「役割を分かち合う」 その時モーセは考えた⑩

全12回 月曜-火曜
「それからあなたは、すべての民の中から有能な人、神を畏れる人、誠実な人、不正な利益を憎む人を選び出し、千人隊の長、百人隊の長、五十人隊の長、十人隊の長として民の上に立てなさい。」 (出エジプト記18章21節)

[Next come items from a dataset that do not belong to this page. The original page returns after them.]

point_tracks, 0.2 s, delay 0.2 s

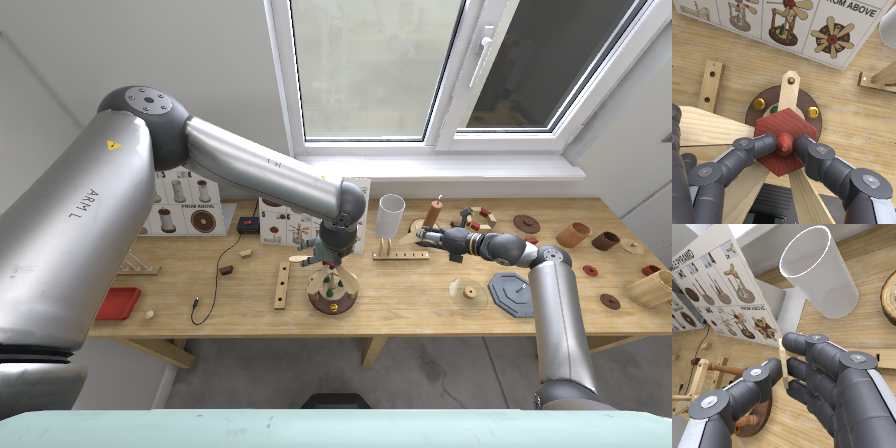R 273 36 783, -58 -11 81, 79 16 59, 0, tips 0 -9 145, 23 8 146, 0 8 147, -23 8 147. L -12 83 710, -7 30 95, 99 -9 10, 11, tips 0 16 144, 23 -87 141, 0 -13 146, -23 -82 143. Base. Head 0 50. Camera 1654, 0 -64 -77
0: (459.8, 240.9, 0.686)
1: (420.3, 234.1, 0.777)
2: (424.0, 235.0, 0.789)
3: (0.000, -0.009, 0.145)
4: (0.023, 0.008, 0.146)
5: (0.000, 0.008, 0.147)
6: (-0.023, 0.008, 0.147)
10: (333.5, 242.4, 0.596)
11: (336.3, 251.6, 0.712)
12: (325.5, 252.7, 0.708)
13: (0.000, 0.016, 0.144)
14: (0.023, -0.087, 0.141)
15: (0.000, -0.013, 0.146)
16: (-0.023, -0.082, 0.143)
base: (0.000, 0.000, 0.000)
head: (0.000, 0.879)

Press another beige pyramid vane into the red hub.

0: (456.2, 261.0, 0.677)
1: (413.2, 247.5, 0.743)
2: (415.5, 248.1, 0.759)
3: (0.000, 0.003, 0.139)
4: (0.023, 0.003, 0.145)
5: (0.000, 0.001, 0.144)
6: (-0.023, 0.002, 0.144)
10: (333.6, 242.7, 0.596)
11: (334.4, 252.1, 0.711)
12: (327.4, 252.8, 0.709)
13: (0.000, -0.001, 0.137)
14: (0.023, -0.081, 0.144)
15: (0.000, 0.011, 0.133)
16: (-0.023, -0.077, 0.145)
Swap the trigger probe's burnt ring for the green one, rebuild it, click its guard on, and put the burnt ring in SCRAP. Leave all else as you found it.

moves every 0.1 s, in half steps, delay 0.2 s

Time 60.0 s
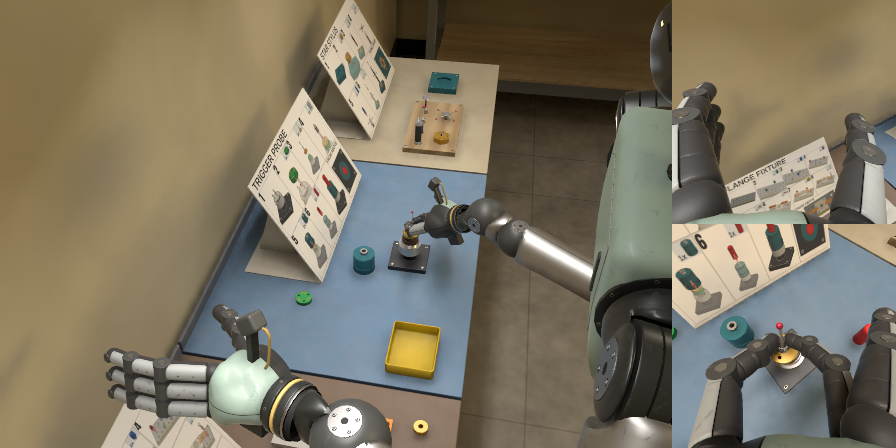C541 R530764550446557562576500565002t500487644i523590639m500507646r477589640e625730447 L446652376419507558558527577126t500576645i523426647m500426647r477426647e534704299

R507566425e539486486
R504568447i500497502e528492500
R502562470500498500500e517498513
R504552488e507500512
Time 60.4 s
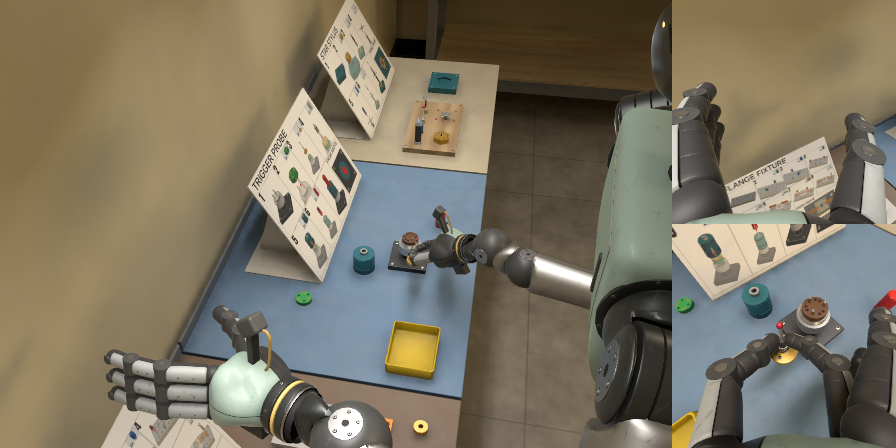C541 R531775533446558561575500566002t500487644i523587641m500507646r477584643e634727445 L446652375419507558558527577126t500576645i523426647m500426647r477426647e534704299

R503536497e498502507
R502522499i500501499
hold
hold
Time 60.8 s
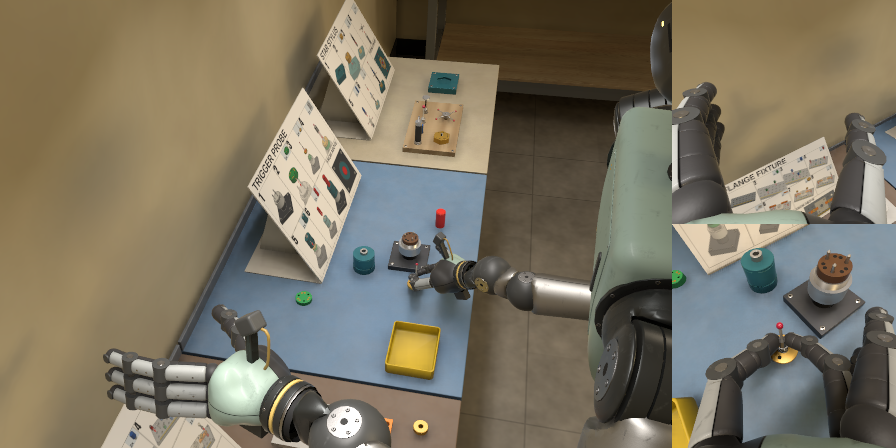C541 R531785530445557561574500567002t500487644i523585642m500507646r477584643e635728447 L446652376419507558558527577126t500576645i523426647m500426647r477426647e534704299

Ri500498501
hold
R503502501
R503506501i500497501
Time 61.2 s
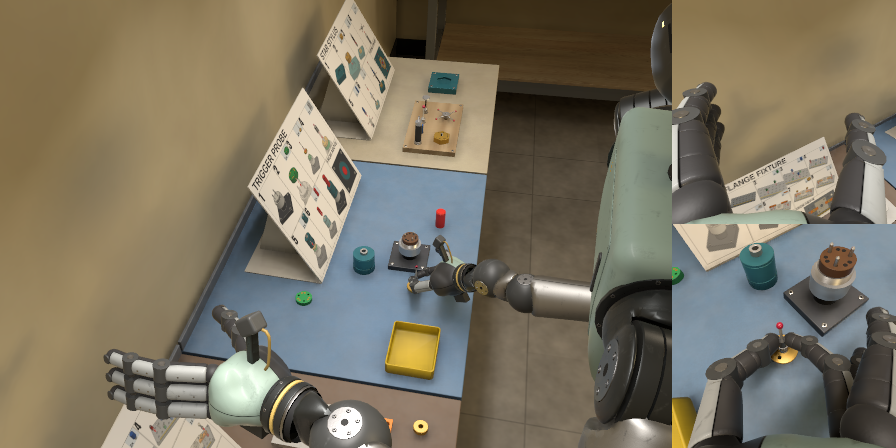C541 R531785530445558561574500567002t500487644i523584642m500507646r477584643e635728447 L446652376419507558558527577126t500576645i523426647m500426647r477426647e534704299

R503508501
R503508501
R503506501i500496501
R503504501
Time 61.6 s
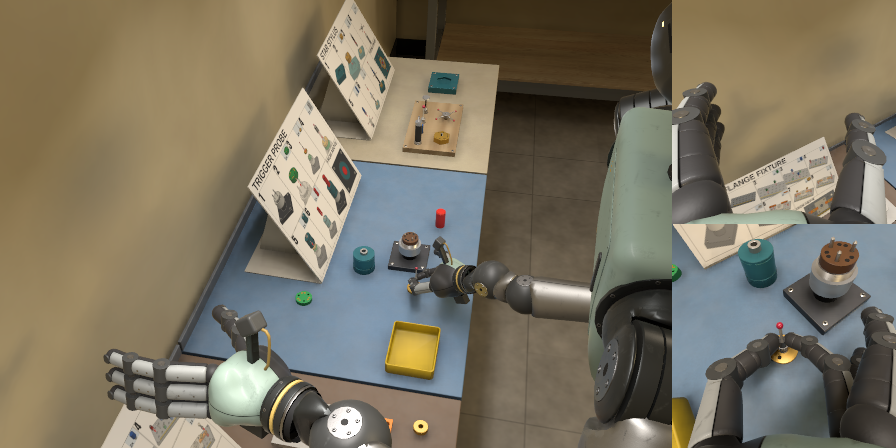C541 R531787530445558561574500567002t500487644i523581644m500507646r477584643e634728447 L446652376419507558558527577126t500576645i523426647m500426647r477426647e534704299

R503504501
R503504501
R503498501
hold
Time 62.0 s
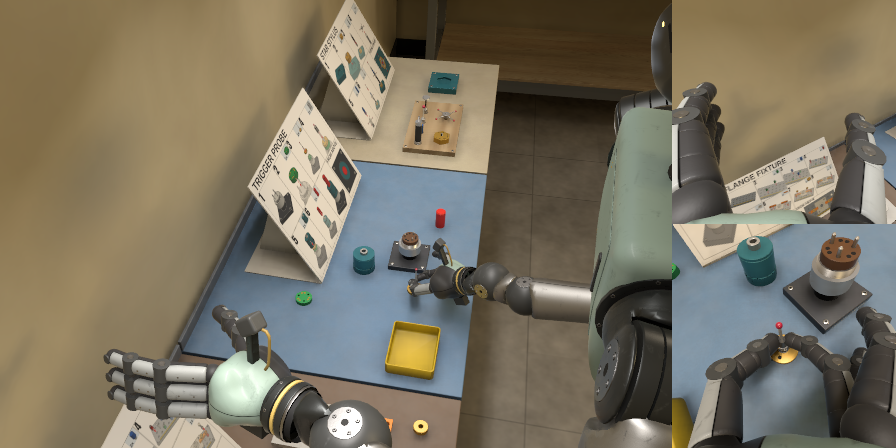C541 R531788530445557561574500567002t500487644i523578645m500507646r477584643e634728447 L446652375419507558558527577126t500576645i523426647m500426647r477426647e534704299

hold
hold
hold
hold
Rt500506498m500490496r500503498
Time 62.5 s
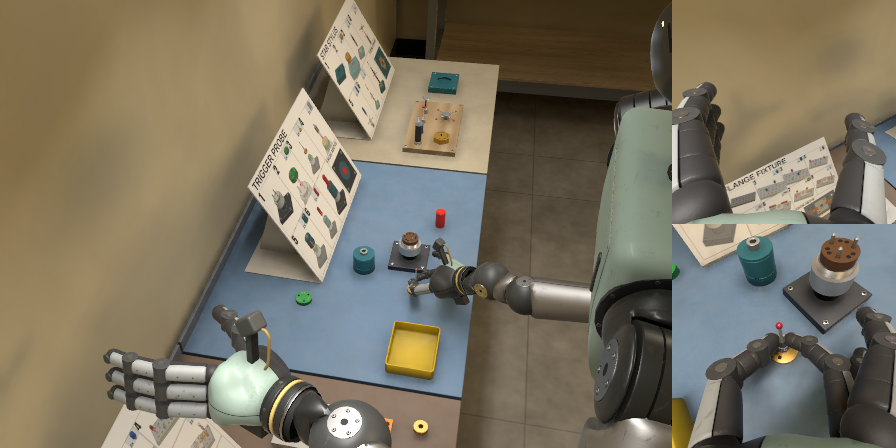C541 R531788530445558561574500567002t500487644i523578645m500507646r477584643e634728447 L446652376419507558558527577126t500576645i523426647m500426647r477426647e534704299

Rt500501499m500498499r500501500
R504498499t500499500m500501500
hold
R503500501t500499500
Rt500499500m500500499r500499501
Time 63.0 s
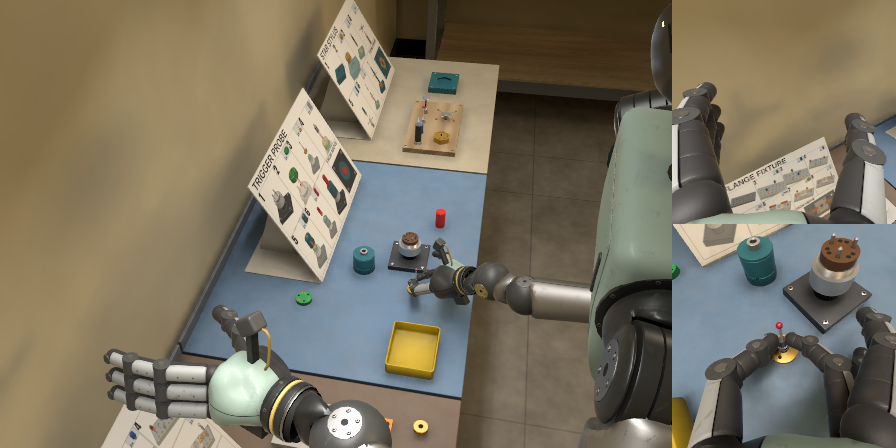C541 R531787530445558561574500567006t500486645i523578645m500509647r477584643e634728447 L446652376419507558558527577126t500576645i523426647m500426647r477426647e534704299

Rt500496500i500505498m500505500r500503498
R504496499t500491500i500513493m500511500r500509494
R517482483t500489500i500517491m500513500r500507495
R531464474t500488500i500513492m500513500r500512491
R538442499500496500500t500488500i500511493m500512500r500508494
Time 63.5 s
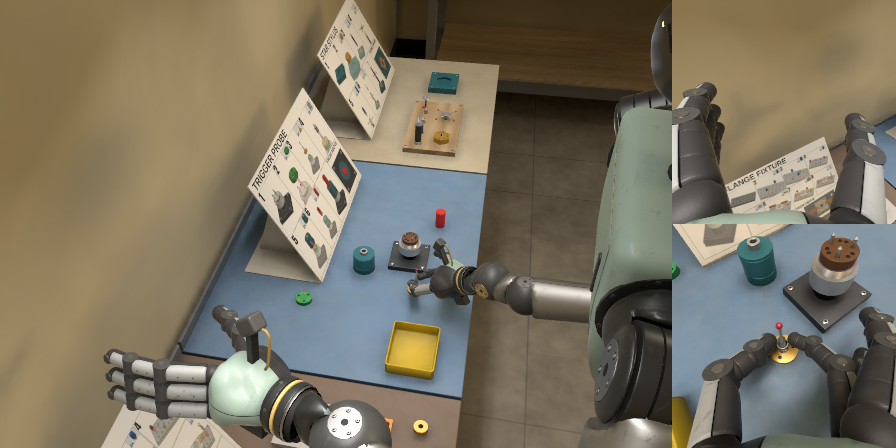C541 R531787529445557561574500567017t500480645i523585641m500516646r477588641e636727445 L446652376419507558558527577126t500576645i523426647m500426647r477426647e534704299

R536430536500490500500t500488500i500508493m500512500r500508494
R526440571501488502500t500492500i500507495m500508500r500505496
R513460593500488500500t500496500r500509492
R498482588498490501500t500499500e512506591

 出エジプト記18章は、信仰と働きが「組織される」ことの大切さを教えています。モーセは、イスラエルの民すべての訴えを一人で裁いていました。朝から晩までモーセの前には長蛇の列がありました。その姿を見て、舅(しゅうと)のエトロは深い危機感を覚えます。「このままでは、あなたも民も疲れ果ててしまう」。そこで示されたのが、役割を分かち合うという神知恵でした。 神は、群衆の中から「有能な人」「神を畏れる人」「誠実な人」「不正な利益を憎む人」を選び、千人隊、百人隊、五十人隊、十人隊の長として立てるように命じられます。ここで大切なのは、組織の基準が能力だけではないという点です。信仰と人格が、組織の土台とされています。組織とは効率化の道具ではなく、神の正義と憐れみを行き渡らせるための器なのです。 また、この組織はピラミッド型でありながら、同時に人に近い構造です。小さな問題は十人隊の長が担い、大きな事柄のみがモーセに委ねられる。これにより、民一人ひとりの声が埋もれず、同時に指導者も守られました。組織化は人を管理するためではなく、人を生かすために与えられた神の配慮でした。 教会や共同体においても同じことが言えます。すべてを一人で抱え込むと、使命は続きません。神を畏れ、誠実に仕える人々が役割を分かち合うとき、共同体は健やかに成長します。「組織する」とは、役割を与えて委ねることです。役割なき者は去っていきます。信頼して任せる所で人の賜物は輝きます。それは、神の民が共に歩み続けるための、愛に満ちた備えなのです。
《祈り》主なる神よ、私たちが一人で抱え込むのではなく、あなたを畏れ、誠実に仕える者として、互いに信頼し合い、役割を分かち合うことができますように。委ねる勇気と受け取る謙遜をお与えください。